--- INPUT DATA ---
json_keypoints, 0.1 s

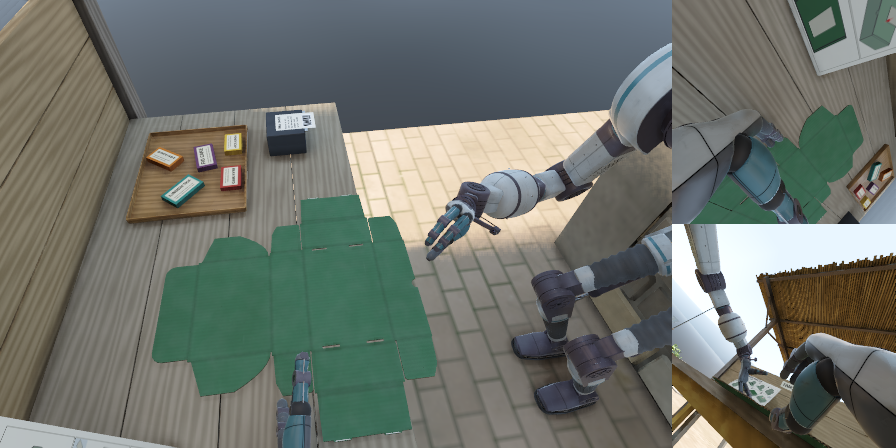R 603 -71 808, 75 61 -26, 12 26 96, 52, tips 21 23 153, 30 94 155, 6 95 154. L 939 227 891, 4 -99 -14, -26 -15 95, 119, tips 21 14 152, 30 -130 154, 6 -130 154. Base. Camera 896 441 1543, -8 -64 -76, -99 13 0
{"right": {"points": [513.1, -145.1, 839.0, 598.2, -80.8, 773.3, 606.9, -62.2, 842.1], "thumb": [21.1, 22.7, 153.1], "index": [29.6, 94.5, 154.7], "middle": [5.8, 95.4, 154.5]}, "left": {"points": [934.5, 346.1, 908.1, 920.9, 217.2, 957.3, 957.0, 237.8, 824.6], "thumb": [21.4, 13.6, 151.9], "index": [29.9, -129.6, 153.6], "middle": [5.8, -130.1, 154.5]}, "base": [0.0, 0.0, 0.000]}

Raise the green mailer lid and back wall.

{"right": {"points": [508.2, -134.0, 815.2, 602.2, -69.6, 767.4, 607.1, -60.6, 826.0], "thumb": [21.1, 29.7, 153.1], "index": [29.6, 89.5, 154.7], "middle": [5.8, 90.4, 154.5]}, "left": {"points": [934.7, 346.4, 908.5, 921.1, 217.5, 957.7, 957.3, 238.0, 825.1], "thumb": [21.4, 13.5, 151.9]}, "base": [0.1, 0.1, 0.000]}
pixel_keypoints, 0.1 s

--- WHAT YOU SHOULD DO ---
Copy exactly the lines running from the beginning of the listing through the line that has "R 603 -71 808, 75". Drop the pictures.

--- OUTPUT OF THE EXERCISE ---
json_keypoints, 0.1 s

R 603 -71 808, 75 61 -26, 12 26 96, 52, tips 21 23 153, 30 94 155, 6 95 154. L 939 227 891, 4 -99 -14, -26 -15 95, 119, tips 21 14 152, 30 -130 154, 6 -130 154. Base. Camera 896 441 1543, -8 -64 -76, -99 13 0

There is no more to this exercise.